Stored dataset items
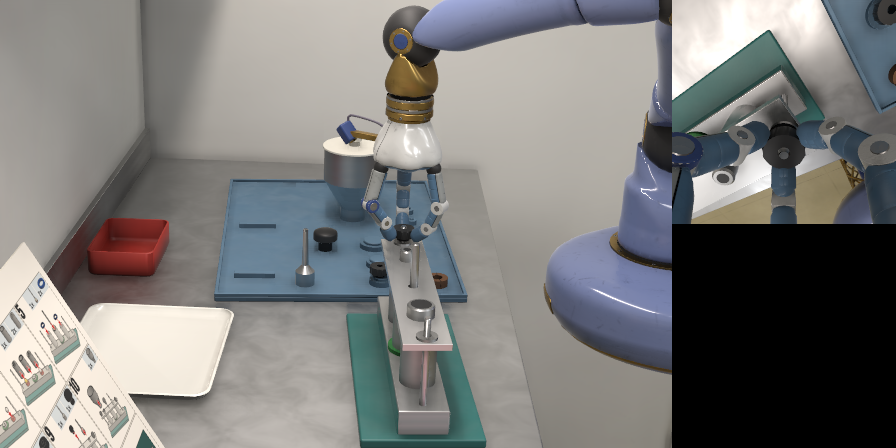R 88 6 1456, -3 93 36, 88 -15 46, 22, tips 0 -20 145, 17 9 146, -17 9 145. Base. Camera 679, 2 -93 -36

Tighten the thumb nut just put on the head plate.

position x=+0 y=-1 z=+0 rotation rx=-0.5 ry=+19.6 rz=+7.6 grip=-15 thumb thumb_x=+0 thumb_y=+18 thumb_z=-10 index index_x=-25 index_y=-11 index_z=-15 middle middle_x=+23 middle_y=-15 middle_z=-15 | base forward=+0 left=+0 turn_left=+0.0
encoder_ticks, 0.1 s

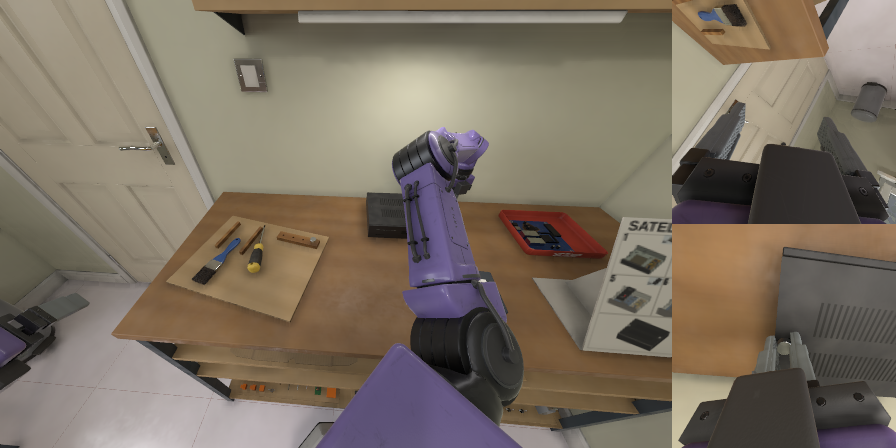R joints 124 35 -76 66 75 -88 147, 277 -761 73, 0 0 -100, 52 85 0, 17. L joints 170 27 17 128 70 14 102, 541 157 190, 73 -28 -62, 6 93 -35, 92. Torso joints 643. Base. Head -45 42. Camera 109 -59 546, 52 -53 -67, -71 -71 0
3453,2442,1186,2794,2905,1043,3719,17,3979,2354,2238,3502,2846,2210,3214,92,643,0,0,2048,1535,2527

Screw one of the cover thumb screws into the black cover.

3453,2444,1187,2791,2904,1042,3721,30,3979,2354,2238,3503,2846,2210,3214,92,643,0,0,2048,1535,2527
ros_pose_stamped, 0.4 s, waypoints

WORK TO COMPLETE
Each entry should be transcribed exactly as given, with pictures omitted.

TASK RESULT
R 88 6 1456, -3 93 36, 88 -15 46, 22, tips 0 -20 145, 17 9 146, -17 9 145. Base. Camera 679, 2 -93 -36

Tighten the thumb nut just put on the head plate.

position x=+0 y=-1 z=+0 rotation rx=-0.5 ry=+19.6 rz=+7.6 grip=-15 thumb thumb_x=+0 thumb_y=+18 thumb_z=-10 index index_x=-25 index_y=-11 index_z=-15 middle middle_x=+23 middle_y=-15 middle_z=-15 | base forward=+0 left=+0 turn_left=+0.0
encoder_ticks, 0.1 s

R joints 124 35 -76 66 75 -88 147, 277 -761 73, 0 0 -100, 52 85 0, 17. L joints 170 27 17 128 70 14 102, 541 157 190, 73 -28 -62, 6 93 -35, 92. Torso joints 643. Base. Head -45 42. Camera 109 -59 546, 52 -53 -67, -71 -71 0
3453,2442,1186,2794,2905,1043,3719,17,3979,2354,2238,3502,2846,2210,3214,92,643,0,0,2048,1535,2527

Screw one of the cover thumb screws into the black cover.

3453,2444,1187,2791,2904,1042,3721,30,3979,2354,2238,3503,2846,2210,3214,92,643,0,0,2048,1535,2527
ros_pose_stamped, 0.4 s, waypoints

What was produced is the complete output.